Industry Insights: Let’s get busy this year

2018 could see big shifts in consumer expectations

Nobody can be sure what will happen in banking in a volatile economic climate like this 2018 year. Investors are biting their nails waiting for a recession. Realtors debate whether the next inevitable housing bubble will burst this year, or next. Consumers don’t know whether they will have more money to spend or less, but their debts are starting to pinch again. Trade deficits! Changing regulations! What’s next—robots with bank accounts?

Meanwhile, we at Alogent spend a lot of time looking at trends and listening to banks and credit unions—our customers. But we always come back to looking at their customers, or at least looking at financial institutions through their eyes. We scour the studies being done, the results our own clients are getting and why. Okay, we admit it: we harp on this theme.

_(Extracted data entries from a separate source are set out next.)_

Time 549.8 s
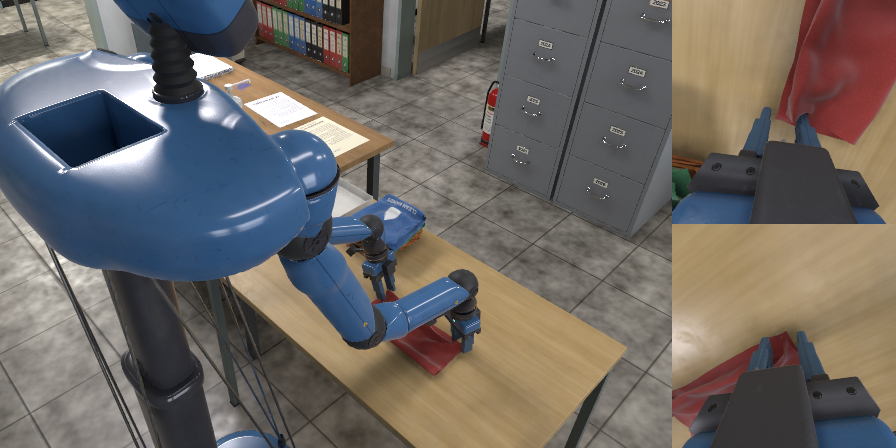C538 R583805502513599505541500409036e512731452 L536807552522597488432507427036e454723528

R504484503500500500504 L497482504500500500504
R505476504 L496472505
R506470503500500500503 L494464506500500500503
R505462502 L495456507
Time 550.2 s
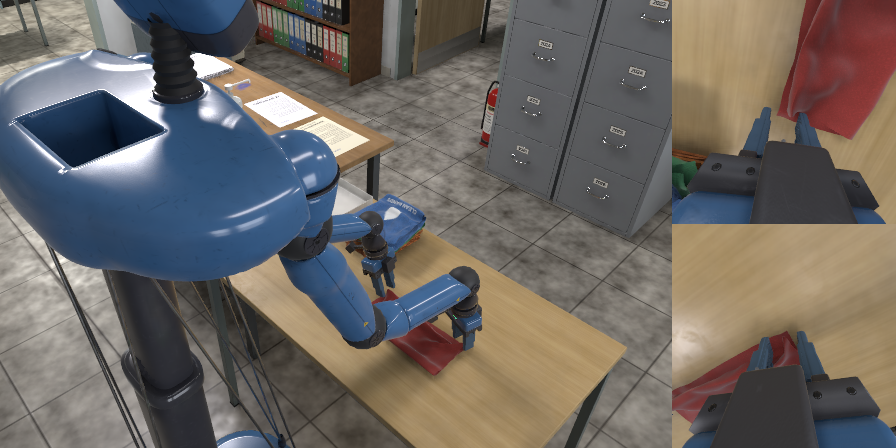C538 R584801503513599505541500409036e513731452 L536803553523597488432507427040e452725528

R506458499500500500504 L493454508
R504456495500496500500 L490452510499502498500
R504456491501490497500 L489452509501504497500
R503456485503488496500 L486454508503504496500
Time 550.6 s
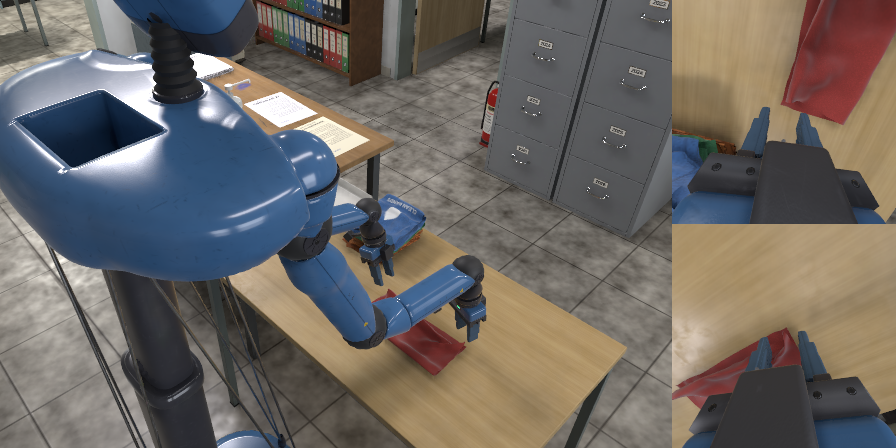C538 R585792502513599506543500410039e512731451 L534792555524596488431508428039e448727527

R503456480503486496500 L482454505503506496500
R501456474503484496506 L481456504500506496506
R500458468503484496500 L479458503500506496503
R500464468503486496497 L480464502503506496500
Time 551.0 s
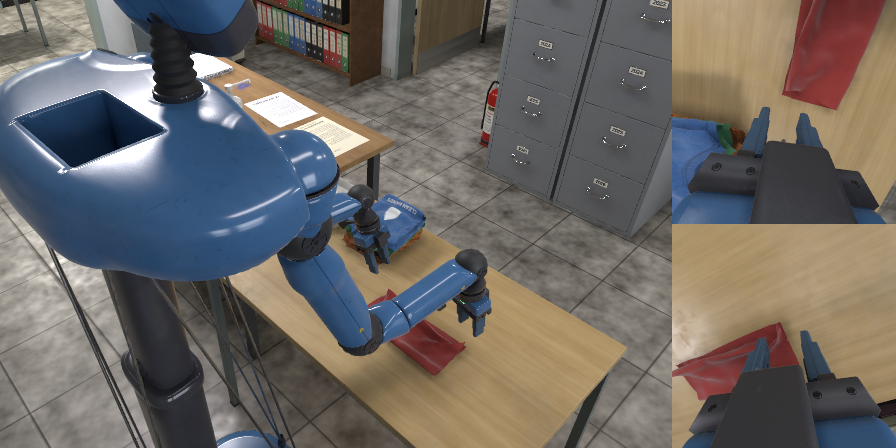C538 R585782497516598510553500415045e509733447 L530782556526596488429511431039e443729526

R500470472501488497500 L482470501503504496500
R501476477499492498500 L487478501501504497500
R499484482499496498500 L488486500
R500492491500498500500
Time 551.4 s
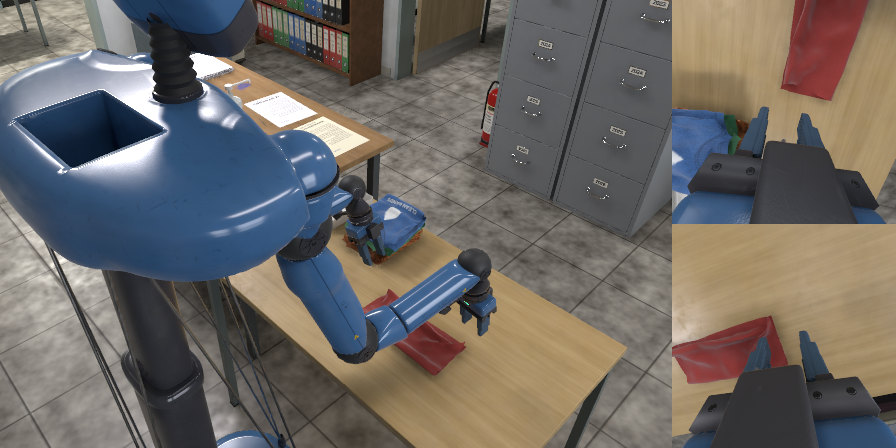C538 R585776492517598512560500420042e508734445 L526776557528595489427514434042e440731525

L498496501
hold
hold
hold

That’s because we see how effective consumers have learned to be at driving the evolution of most marketplaces. Technologies aren’t the primary drivers. It takes everything we’ve got (which is a lot) to stay out in front of the technology curve. Institutions certainly aren’t the main drivers, though we offer kudos to the many individual banks and credit unions that are boldly experimenting with new services and approaches.

But the push and pull of tech developments and the cadence of institutional vision-seeking—crucially important as those are—ultimately take a back seat to consumer shifts in behavior and demands. They’re just not sitting around taking what they are offered any more.